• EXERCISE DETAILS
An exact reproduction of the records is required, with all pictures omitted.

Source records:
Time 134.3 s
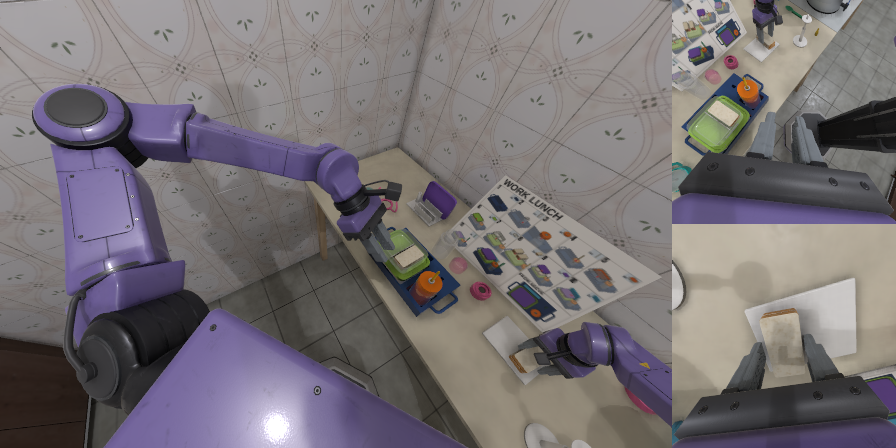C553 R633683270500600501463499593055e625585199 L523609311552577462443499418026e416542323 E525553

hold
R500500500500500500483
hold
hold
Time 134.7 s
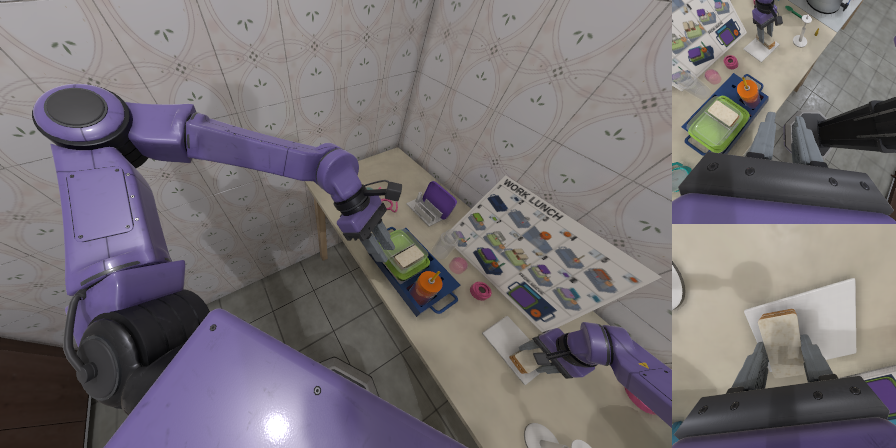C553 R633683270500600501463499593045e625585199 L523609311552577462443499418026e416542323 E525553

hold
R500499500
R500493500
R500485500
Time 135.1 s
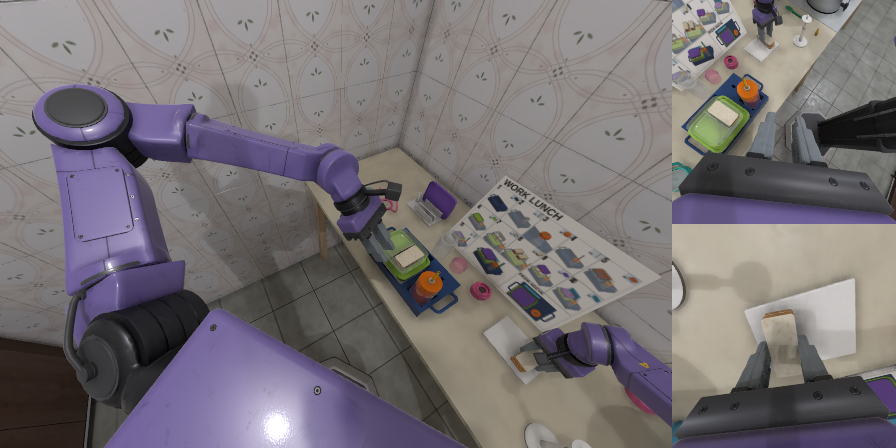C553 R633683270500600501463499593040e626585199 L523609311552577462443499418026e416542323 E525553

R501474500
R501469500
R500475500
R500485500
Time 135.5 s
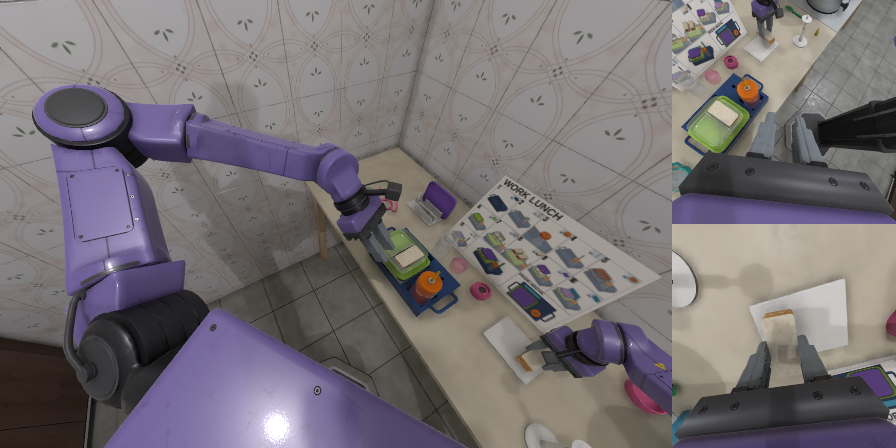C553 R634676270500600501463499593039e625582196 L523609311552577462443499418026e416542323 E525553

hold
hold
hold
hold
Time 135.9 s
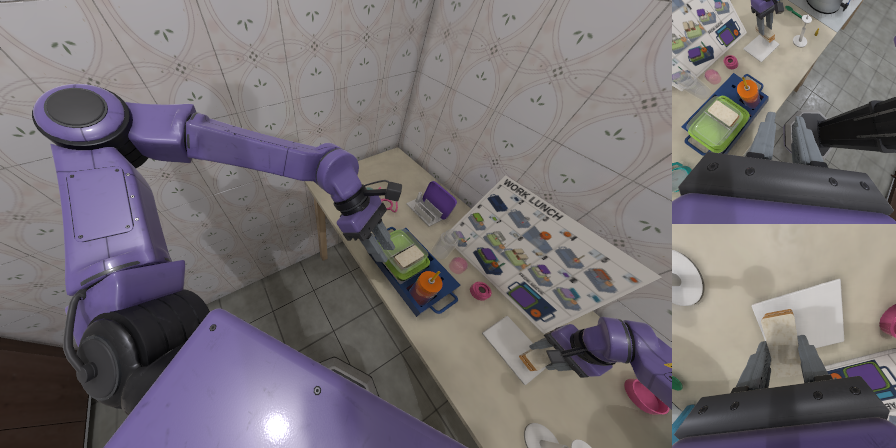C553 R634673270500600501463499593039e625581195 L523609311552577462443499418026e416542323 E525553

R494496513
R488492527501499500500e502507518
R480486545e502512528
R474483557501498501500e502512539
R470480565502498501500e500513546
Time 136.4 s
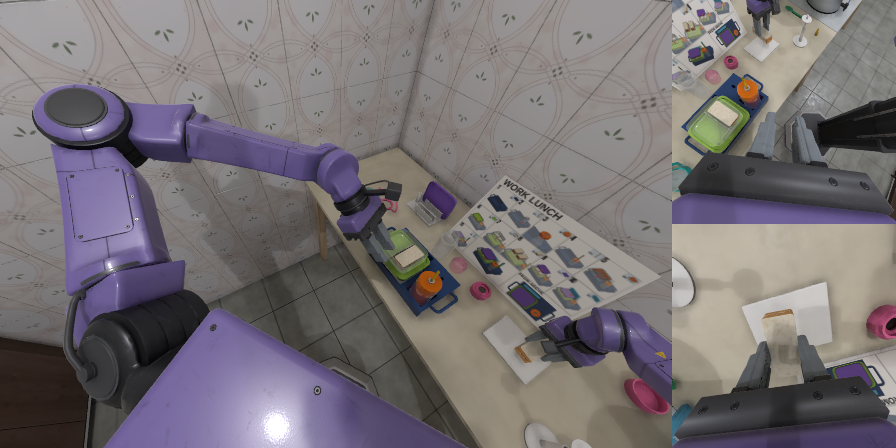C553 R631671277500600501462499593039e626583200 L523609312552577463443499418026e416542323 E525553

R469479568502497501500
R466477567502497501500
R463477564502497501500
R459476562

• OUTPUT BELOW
Time 134.3 s
C553 R633683270500600501463499593055e625585199 L523609311552577462443499418026e416542323 E525553

hold
R500500500500500500483
hold
hold
Time 134.7 s
C553 R633683270500600501463499593045e625585199 L523609311552577462443499418026e416542323 E525553

hold
R500499500
R500493500
R500485500
Time 135.1 s
C553 R633683270500600501463499593040e626585199 L523609311552577462443499418026e416542323 E525553

R501474500
R501469500
R500475500
R500485500
Time 135.5 s
C553 R634676270500600501463499593039e625582196 L523609311552577462443499418026e416542323 E525553

hold
hold
hold
hold
Time 135.9 s
C553 R634673270500600501463499593039e625581195 L523609311552577462443499418026e416542323 E525553

R494496513
R488492527501499500500e502507518
R480486545e502512528
R474483557501498501500e502512539
R470480565502498501500e500513546
Time 136.4 s
C553 R631671277500600501462499593039e626583200 L523609312552577463443499418026e416542323 E525553

R469479568502497501500
R466477567502497501500
R463477564502497501500
R459476562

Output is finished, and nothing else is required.